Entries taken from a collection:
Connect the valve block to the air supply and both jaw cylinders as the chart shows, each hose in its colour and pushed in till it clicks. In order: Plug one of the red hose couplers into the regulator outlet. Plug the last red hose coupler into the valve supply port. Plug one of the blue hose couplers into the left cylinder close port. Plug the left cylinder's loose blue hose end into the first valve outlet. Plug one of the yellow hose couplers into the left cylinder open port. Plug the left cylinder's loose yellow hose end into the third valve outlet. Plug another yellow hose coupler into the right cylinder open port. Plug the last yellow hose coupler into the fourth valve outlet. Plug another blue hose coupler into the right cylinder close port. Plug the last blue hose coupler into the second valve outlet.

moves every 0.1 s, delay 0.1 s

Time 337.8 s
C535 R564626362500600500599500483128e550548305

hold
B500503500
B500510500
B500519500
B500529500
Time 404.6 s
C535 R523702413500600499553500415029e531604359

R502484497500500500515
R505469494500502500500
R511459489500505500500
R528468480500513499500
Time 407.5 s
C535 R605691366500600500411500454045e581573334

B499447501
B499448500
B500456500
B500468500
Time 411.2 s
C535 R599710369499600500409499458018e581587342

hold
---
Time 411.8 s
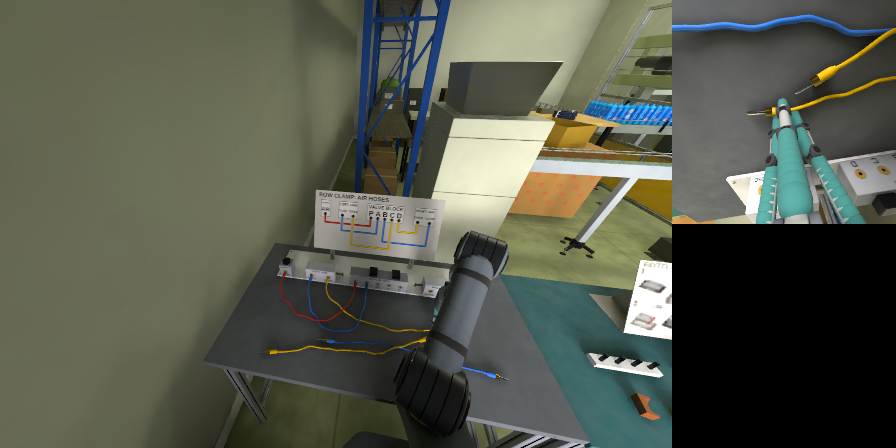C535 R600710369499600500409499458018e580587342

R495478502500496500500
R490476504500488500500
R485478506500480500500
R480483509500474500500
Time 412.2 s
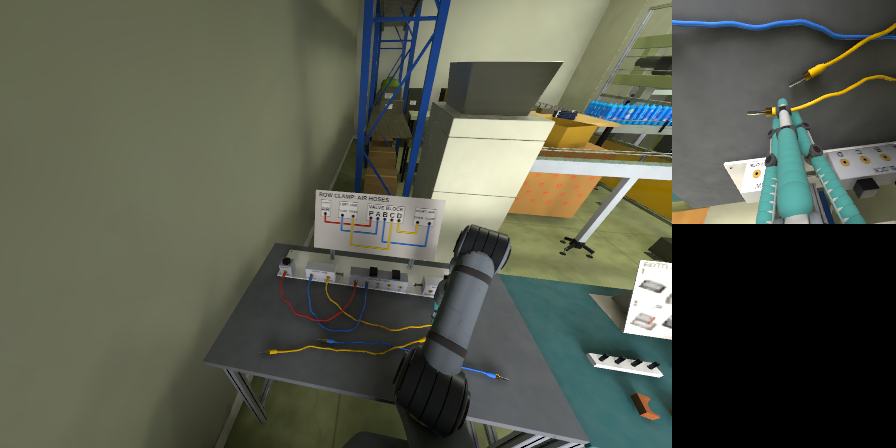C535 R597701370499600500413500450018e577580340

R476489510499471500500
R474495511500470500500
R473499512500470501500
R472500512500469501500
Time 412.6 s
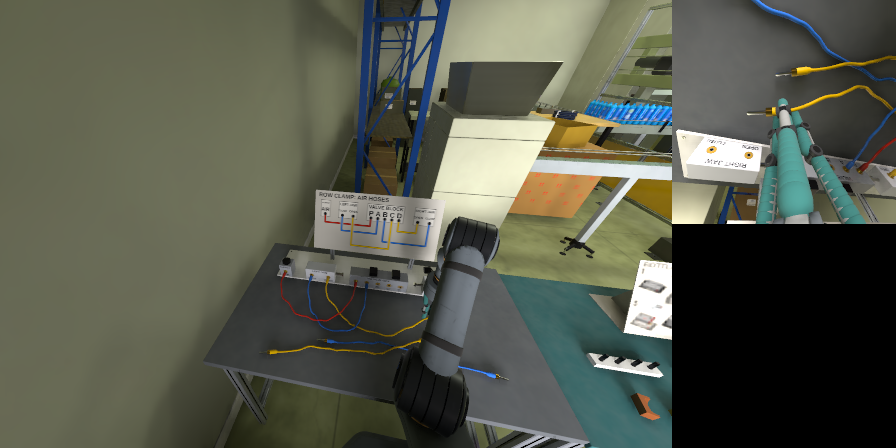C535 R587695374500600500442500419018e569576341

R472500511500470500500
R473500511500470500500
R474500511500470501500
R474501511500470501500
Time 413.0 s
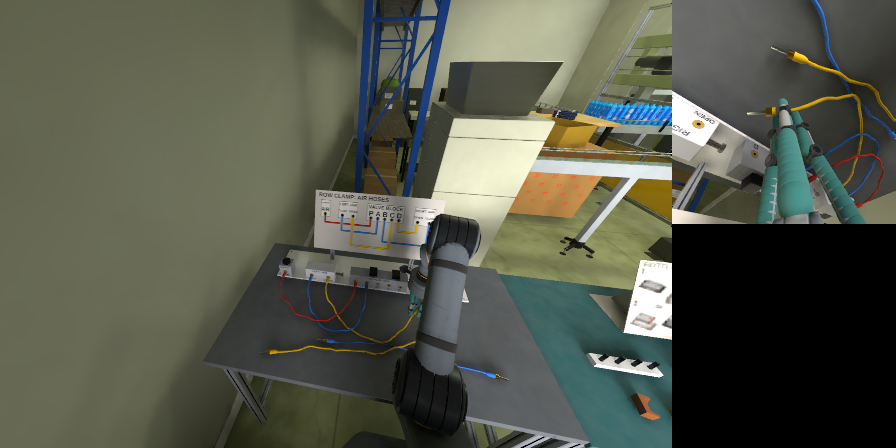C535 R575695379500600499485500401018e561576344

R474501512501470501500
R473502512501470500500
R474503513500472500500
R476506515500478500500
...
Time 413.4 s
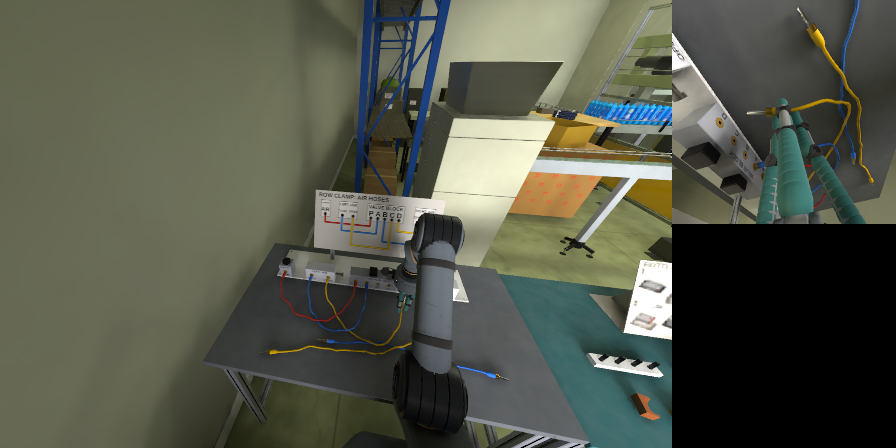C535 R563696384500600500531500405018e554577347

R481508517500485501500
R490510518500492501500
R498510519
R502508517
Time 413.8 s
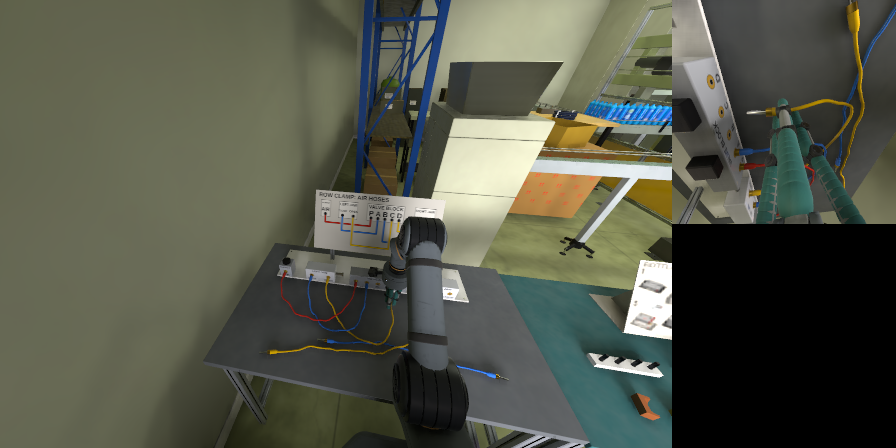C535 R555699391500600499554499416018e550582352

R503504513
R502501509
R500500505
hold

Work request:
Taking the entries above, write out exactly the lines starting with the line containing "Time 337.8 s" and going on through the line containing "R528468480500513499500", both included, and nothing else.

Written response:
Time 337.8 s
C535 R564626362500600500599500483128e550548305

hold
B500503500
B500510500
B500519500
B500529500
Time 404.6 s
C535 R523702413500600499553500415029e531604359

R502484497500500500515
R505469494500502500500
R511459489500505500500
R528468480500513499500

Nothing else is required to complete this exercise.